STILL WON'T FIRE UP!!??
did give it a breif shot of ether - seemed like it wanted to fire but didn't - I didn't push it with the ether.
not even a backfire - what gives?? can the engine be out of time somehow?? if it was a gas engine that's what I would think, a jumped timing chain??
I've tinkered with this thing off-on for about 10 days - still no luck.
any tips or ideas?
comeing home in ice storm 2 weeks back I ran low on fuel but got home with about a qt in rear tank. parked it knowing it was due for some work and it hasn't lit off since.
replaced factory water seperator with an aftermarket with visible bowl, added a boost electric pump but just for starting I kept the mechanical
replaced fuel filter - contained water and crud of course. installed clear return line to fuel filter head to be sure air was being purged.
replaced ign switch with a dash mounted, the column mounted was shot. the ip solenoid is getting fire, sure of that.
installed manual gp push-activated momentary switch. and motorcraft gps.
plenty of clean fuel getting to injectors, I had gp's out and spun engine over until fuel came out a cracked-open injector cap line. seems lots of compression and once the fuel sprayed in a mist was blown out gp hole.
I gave it a second or 2 of ether and it seemed the engine sped up trying to hit but no go (didn't hit gp switch with ether and was about 50d F today) I've got the air filter/breather off if it makes any diff, to get to the gp's.
if it was gas I'd say it had maybe jumped timeing chain or maybe distributor gearing.
?? got me stumped for sure.
I had an earlier post asking for wireing help which got me straigtened out, the Chilton's manual I ordered is about useless despite saying it 'covers diesel models'.
it had been running fine once rolling. plenty of power and good oil pressure, no over heating.
the fast idle switch isn't working. not sure but think the cold advance is. it should hit though if both are kaput even.
any way you can post foto of?
you may be onto something, I feel it's something minor probably right under my nose.
Trending Topics
if so what do I need to check to get current to or ground a part or what?
doing a search brought up some info from as far back as '07 now if I can find what I need to re-energize or re-vacum this may be what I need.
Ford Trucks for Ford Truck Enthusiasts
I can't figure out how this could disable a diesel engine.
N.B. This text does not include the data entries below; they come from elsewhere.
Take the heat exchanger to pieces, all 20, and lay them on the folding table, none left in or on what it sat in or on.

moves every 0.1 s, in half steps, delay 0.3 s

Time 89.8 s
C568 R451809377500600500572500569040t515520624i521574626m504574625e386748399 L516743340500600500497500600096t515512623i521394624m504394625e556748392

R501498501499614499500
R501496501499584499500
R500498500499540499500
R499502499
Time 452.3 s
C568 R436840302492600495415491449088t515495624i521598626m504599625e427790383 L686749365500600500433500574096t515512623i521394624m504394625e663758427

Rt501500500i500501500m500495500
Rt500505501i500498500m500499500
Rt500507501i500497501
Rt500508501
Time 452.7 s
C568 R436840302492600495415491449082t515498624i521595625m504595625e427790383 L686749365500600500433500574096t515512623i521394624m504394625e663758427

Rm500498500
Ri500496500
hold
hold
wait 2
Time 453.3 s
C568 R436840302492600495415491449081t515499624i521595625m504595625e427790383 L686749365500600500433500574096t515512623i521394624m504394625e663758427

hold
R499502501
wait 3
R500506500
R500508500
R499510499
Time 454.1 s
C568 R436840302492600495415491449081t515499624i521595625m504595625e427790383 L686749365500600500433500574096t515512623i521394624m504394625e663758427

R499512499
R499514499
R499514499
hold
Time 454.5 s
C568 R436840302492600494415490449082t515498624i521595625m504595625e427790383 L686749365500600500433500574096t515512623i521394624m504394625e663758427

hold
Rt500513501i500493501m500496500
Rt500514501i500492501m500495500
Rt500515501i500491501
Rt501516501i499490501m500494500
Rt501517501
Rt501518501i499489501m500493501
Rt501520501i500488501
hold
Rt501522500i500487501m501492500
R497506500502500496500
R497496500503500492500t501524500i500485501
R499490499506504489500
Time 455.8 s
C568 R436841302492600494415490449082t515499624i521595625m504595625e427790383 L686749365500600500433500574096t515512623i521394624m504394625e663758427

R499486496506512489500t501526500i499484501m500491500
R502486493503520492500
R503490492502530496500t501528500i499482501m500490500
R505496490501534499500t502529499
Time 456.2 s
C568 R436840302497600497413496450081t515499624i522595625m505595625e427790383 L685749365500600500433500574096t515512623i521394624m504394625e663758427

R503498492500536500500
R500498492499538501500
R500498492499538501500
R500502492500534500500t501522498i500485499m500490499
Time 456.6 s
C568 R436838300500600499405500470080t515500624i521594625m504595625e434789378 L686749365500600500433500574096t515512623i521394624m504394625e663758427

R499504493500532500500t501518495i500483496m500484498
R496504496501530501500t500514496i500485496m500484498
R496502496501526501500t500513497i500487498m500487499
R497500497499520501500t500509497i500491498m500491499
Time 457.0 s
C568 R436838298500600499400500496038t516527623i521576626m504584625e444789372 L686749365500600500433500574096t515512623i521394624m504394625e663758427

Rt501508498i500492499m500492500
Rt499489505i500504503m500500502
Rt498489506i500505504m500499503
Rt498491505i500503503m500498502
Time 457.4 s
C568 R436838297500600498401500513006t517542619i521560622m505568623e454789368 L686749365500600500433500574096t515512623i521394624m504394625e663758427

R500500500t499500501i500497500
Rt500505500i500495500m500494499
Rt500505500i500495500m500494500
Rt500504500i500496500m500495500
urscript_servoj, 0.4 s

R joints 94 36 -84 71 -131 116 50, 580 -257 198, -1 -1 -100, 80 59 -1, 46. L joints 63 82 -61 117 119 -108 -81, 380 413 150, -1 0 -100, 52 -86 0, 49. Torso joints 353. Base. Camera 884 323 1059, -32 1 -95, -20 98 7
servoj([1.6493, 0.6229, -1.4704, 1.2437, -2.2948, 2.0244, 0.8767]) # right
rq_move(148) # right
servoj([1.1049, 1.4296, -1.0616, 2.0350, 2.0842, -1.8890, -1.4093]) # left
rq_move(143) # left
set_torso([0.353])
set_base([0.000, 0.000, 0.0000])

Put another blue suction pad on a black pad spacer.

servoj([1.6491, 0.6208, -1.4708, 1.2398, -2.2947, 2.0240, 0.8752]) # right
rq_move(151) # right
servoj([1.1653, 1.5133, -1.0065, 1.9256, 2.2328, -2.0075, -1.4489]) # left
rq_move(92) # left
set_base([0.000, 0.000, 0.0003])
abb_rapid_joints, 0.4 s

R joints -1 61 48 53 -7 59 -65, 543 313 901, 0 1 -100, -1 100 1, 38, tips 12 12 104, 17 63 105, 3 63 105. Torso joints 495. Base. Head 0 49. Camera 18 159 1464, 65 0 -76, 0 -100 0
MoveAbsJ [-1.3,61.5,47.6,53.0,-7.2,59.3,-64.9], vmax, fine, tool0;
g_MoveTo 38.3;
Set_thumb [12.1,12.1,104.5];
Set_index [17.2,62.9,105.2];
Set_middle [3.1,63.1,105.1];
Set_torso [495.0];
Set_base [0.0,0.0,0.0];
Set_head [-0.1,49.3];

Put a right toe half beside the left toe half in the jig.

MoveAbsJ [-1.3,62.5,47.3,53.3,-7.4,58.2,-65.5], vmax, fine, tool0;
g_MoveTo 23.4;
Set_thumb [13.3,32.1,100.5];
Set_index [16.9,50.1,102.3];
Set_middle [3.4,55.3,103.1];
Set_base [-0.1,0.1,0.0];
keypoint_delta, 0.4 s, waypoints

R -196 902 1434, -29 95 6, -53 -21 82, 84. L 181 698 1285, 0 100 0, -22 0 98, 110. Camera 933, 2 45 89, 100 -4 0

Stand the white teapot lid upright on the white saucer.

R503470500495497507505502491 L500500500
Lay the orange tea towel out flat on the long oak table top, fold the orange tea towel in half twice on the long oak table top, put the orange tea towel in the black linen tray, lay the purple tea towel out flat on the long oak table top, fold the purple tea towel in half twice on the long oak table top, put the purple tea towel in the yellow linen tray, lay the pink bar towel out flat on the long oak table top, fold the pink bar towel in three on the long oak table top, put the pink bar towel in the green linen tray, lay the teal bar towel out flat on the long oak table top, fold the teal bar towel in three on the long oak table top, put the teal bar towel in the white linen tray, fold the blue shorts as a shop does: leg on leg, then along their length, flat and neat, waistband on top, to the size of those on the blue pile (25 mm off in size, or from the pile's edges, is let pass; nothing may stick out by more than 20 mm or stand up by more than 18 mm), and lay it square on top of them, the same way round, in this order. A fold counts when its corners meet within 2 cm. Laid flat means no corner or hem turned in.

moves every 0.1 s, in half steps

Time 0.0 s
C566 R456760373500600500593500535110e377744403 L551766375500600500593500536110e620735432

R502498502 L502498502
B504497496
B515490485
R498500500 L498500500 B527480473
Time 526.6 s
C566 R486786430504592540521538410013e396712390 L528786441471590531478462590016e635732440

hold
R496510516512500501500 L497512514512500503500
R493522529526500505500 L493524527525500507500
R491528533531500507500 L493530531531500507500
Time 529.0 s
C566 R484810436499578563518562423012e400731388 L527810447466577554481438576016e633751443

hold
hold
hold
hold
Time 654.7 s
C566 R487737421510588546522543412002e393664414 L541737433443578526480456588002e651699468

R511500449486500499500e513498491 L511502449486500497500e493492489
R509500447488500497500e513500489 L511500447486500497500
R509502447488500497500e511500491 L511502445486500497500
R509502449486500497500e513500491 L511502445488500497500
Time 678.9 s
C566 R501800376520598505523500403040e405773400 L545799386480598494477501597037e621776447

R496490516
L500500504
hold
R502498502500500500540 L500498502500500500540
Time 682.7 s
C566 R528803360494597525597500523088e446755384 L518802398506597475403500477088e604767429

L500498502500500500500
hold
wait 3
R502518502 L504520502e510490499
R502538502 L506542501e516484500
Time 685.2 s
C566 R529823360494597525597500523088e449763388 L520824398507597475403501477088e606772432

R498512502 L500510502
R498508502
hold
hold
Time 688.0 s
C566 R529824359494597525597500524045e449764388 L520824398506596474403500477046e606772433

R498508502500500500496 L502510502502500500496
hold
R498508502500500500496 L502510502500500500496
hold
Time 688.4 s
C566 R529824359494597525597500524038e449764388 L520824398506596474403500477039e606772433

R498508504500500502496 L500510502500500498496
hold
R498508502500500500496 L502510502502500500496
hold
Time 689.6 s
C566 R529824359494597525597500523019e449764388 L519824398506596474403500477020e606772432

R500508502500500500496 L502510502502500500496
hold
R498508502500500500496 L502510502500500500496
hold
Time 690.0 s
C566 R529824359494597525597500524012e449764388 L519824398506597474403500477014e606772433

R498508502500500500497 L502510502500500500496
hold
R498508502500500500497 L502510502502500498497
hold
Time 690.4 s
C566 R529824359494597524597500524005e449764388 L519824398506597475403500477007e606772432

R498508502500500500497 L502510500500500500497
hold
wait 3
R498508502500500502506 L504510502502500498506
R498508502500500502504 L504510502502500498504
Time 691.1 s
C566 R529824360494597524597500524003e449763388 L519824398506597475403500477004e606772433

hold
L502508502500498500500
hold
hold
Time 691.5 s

I thought if it had fuel, compression and air it would run? how can this disable the engine?
I am just thinking out loud...
Last edited by johneich; Feb 16, 2011 at 06:02 AM. Reason: spelling
as I said it's a 6.9, straight 4 - s or jumped time badly
I disconnected the cruise control which likely has some bearing here.
cold advance and high idle will help,but power to the FSS is a must.
and how much fuel did you add to the tank?
fuel is used to lube the ip,and keep it cool along with the injectors,so running out of fuel isn't a good idea in general if you can try avoiding in the future.but when you run out of fuel,that's kinda the least of your worries at such times.we've all been there,done that.

did you try a fuel pressure/flow test at the valve? and or know for sure, fuel spray's right out of the valve good when the e-pump is running?
picking up crap from the bottom of and old rusted tank can't be good in general either.
the fuel shut-off solenoid is energized, goes 'click and sparks when re-connected with switch on.
yeah I ran front tank dry about 3 miles from home (was reading about 1/8 tank) and went to rear which got me home with about a quart left in tank so the fuel filter had plenty of crud in it and I had to replace the factory water seperator with an aftermarket that has a visible 'bowl'.
I'm thinking maybe disconnecting the cruise control has something to do with this but can't pin it down, have found some info when I did a 'search' from as far back as '07 posts/threads I need to go over.
is there a 'valve' to check the fuel solenoid? it sure looks to me that the injectors are getting fuel?
any tips/suggestions appreciated.
That also eliminates a tank pick up tube cracked or the tank selector valve not working.
Are you sure the liquid out of the injectors is fuel?
Have you checked to make sure the glow plugs are getting power?
You are correct, fuel, air are all you need.
Power to the fuel shut off is the only electric needed to make the engine able to run.
With a manual tranny, instead of cranking on the starter I would pull start it if at all possible where you are located.